Six family therapy approaches are presented in the two advanced practice courses, in this concentration. These approaches are: Bowen’s family systems, Structural, Communicative-Strategic, Behavioral/Cognitive, Psychodynamic, and Experiential/Humanistic. The primary text to present these approaches is Goldenberg and Goldenberg (1996) Family Therapy: An Overview. As stated by Goldenberg and Goldenberg (1996), the trend in family therapy in the 1990’s is towards "integration" of approaches to treatment. "Therapists continue to approach families from different perspectives, but there is greater overlap and frequent borrowing from one another, as the clinical problems demand" (p. 102). Based on a knowledge of all six approaches, students can be integrative in their approach and select aspects of one or more treatment approach based on the philosophy of the agency, their own professional "use of self" in the treatment process, and the assessed areas for intervention as identified by the client/family system. The major focus is on the latter, the client/family system’s "construction of reality." As stated by Goldenberg and Goldenberg (1996), "family therapy, from this new perspective, becomes the collaborative creation of a context in which family members share their constructions of reality with one another, in the hope that the new information thus obtained will facilitate changes in perceptions among the members" (p. 103). Family therapy approaches are thus selected in order to facilitate this type of "second order" change in the system.
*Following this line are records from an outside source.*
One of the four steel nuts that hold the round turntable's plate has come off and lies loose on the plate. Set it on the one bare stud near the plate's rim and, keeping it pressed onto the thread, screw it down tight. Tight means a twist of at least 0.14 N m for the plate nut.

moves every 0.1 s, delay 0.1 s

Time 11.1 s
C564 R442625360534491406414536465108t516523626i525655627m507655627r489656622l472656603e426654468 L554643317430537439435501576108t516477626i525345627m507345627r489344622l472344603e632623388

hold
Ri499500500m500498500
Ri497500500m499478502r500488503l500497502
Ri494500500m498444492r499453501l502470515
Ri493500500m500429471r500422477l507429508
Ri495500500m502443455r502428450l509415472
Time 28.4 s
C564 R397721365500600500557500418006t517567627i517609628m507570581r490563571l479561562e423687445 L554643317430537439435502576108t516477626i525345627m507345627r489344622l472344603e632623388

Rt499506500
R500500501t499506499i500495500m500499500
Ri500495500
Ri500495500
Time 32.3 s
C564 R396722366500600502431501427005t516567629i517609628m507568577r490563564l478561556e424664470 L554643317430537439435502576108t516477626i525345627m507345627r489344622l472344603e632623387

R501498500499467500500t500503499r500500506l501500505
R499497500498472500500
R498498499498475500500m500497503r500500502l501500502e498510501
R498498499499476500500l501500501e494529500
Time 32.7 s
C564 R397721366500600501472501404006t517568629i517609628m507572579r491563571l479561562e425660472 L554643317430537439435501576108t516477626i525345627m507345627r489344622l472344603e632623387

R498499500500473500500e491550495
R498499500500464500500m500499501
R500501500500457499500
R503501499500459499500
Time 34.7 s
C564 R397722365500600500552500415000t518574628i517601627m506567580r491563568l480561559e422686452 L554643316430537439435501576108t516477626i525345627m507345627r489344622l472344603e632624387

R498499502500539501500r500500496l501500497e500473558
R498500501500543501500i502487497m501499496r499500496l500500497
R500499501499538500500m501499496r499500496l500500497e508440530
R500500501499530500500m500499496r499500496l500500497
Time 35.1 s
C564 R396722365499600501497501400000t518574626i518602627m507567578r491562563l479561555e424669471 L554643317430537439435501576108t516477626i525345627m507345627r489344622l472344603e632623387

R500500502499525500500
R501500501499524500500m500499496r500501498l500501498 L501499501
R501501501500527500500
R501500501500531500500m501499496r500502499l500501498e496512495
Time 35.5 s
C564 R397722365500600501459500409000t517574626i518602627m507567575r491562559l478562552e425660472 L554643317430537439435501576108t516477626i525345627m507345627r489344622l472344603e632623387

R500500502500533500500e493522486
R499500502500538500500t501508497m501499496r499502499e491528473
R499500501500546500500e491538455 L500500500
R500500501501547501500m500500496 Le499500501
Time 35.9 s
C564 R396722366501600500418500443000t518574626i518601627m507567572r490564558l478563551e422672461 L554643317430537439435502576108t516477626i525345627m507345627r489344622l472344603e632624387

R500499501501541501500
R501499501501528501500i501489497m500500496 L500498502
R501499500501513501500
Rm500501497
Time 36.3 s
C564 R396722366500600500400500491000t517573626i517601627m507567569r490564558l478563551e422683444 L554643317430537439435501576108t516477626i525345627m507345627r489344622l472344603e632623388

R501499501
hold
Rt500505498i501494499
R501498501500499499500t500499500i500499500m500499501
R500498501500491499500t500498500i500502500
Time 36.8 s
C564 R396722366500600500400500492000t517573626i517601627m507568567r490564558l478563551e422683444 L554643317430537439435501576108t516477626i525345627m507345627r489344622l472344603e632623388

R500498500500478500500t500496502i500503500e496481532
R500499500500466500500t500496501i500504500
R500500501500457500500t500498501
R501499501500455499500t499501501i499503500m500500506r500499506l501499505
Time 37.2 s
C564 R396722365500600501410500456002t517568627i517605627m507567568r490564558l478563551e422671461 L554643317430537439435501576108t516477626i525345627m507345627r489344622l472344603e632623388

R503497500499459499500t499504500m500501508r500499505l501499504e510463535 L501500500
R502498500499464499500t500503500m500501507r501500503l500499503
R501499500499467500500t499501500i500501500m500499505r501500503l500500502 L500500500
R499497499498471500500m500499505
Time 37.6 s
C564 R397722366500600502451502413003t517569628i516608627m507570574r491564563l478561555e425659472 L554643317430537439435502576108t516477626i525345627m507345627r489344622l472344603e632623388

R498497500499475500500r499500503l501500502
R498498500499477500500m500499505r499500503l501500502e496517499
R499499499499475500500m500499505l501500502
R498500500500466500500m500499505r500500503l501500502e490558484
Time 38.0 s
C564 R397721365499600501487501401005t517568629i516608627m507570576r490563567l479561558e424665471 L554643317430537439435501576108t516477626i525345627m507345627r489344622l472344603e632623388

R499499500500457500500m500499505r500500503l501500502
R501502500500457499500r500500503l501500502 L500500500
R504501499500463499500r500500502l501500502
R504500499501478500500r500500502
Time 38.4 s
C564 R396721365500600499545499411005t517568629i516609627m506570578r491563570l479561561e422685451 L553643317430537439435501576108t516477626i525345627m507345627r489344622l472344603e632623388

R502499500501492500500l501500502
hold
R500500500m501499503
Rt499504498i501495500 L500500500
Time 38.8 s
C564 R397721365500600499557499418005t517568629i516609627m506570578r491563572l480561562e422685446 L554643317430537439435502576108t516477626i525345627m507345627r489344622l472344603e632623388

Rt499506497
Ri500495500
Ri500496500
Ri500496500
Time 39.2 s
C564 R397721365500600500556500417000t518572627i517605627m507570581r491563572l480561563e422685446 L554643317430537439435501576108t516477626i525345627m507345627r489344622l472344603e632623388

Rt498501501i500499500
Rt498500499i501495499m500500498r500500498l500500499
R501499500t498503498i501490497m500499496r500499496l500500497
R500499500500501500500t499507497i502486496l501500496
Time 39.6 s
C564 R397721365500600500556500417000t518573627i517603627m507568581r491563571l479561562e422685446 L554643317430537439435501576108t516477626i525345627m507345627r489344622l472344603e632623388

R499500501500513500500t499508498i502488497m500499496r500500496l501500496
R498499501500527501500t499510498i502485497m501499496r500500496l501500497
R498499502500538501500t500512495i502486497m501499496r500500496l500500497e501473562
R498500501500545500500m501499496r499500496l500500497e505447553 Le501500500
Several important threads are woven throughout the advanced practice curriculum. They include the centrality of values and ethics in guiding practice; an ability to incorporate diversity knowledge in the assessment and intervention of children, and families, including spirituality and religion; the ability to include knowledge about effects of discrimination and oppression on behavior, particularly related to at-risk populations; and the ability to work toward change, including improving services by improving policy.
References
Brown, E. (1982). Rationale for a generalist approach to social work practice. In O. K. D.S. Sanders, & J. Fisher (Ed.), Fundamentals of social work practice (pp. 119-130). Belmont, CA: Wadsworth.
Hartman, A., & Laird. (1983). Family-centered social work practice. New York: Free Press.
Goldenberg, I., & Goldenberg, H. (1995). Family therapy: An overview. CA: Brooks/Cole Publishing.